Tuesday, September 20, 2011

The Vapors of Camelot


Today's subject is delicate.  We will be dealing here with friends, intimate history, how reality is lighted, or obscured.  You'll get the picture.

Last week excerpts from the tapes of a fairly extended interview Jacqueline Onassis gave Professor Arthur Schlesinger, Jr. in 1964 made it onto network television.  The drumbeat of publicity leading up to this feature on ABC indicated that this premature release of many of the tapes was the price Caroline Kennedy was willing to pay if the network would refrain from airing the miniseries on the Kennedys it had already scheduled.  The miniseries ultimately made it onto a secondary cable channel.  While tiptoeing around most of the more contested issues -- Vietnam, Cuba, the unconstitutional tactics of Bob Kennedy's Get-Hoffa Squad -- the miniseries did touch on a surprising amount of heretofore protected information -- how sick Jack Kennedy really was, his tendency to clutch in a crisis, his heedless and politically suicidal womanizing.  Like Joe Kennedy and Jackie Onassis before her, Caroline Kennedy seems to understand instinctively how important it remains to calcify the abiding mythology, to blow the right publicity trumpets.

Well before the Schlesinger/Onassis interview aired there were leaks in the media suggesting potential bombshells.  The Texas oil wildcatters were behind the assassination of JFK.  Lyndon Johnson had a hand.  Having investigated and projected in my controversial book Bobby and J. Edgar my own very detailed treatment of who actually gunned down President Kennedy, and why, I hoped for something new.  But when the hour came these rumors appeared to be unfounded.  Such potentially loaded observations by Mrs. Onassis had obviously been censored out.

I felt for Arthur Schlesinger.  I knew Arthur well; he had been a teacher of mine while I was an undergraduate at Harvard.  For perhaps thirty years, once I began to research the CIA for The Old Boys, I never visited Manhattan -- and I was there often -- without having lunch with Schlesinger, who had served in the OSS and knew the intelligence pioneers well.  Arthur had been recruited as an adviser in the Kennedy White House-- his advice was almost always good but very rarely listened to -- and afterwards he became an important source and a close friend of Robert Kennedy, whose biography he wrote.  Robert Kennedy and His Times was an inspired performance.  But in it Good Bobby was everywhere, and Bad Bobby -- on whom I later lavished a lot of attention -- was nowhere in sight.  Arthur's devotion to the Kennedy crowd ultimately cost him a lot of reputation among historians. At our last lunch he asked me, rather timorously, what I thought of Evan Thomas' biography of Bob.  Thomas' book was capable if quite restrained in its attention to Robert Kennedy's faults -- certainly compared with Bobby and J. Edgar later on.  From what he had heard, Arthur said, he could not bring himself to read the Thomas biography.

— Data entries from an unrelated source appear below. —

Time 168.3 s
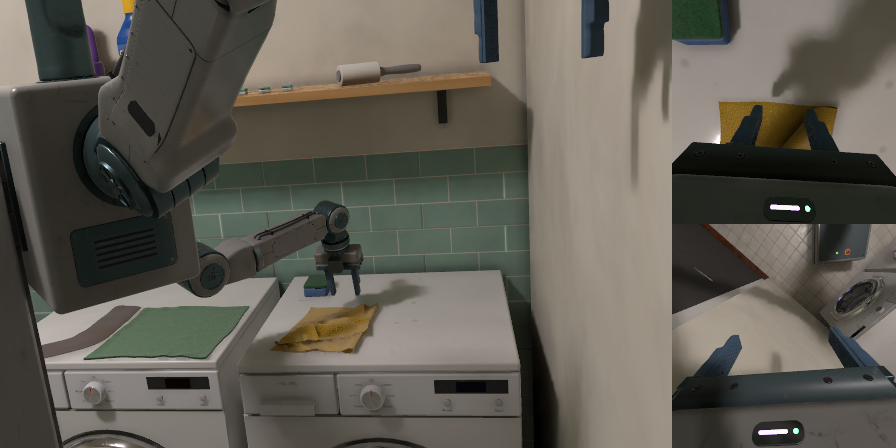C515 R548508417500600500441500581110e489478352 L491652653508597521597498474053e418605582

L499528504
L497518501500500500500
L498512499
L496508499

For all his legendary prickliness, Arthur Schlesinger had fallen in love with a myth. His passion cost him.  As long as we continue to evade and classify the elements of our own unfolding history, it will cost us.

Burton Hersh


  1. I was unaware of the Johnson/oil barons theory until your post, Burton. It strikes me that considering that Johnson pursued JFK's policies in Vietnam and worsened them over his presidency, and that Johnson took up the mantle of the Civil Rights movement for African Americans (which Kennedy, much like Lincoln, came reluctantly to support after much realpolitik), in the end Johnson had few basic policy differences with JFK, at least in these two instances, which were the major actions, one for ill and one for good, of Johnson's presidency.

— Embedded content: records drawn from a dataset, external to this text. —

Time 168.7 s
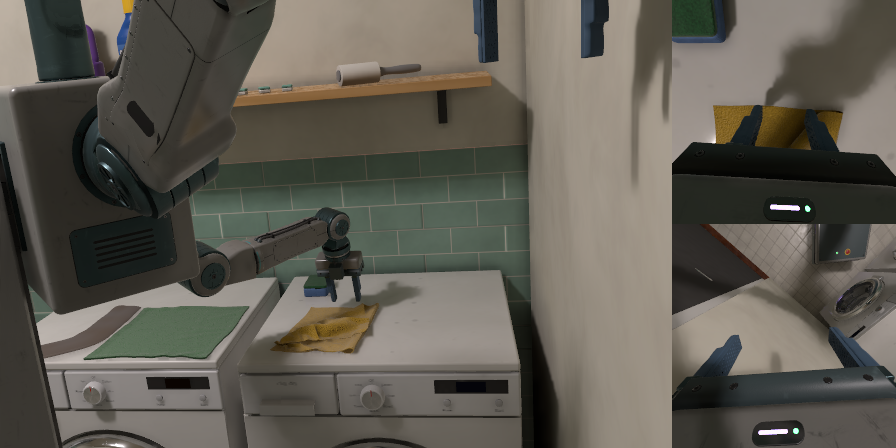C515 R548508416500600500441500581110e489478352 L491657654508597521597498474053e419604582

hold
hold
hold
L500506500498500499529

    It stretches credulity, I think, to therefore assign to Johnson's memory a venal, power-hungry-no-matter-what murderousness, which is what the man would have to have been consumed by in order to be part of JFK's assassination in any way. The only hanging chad is that the event took place in Dallas, Texas. If Johnson had taken the nation in a radically different direction from that which JFK had set forth, perhaps this conspiracy theory would make more sense historically.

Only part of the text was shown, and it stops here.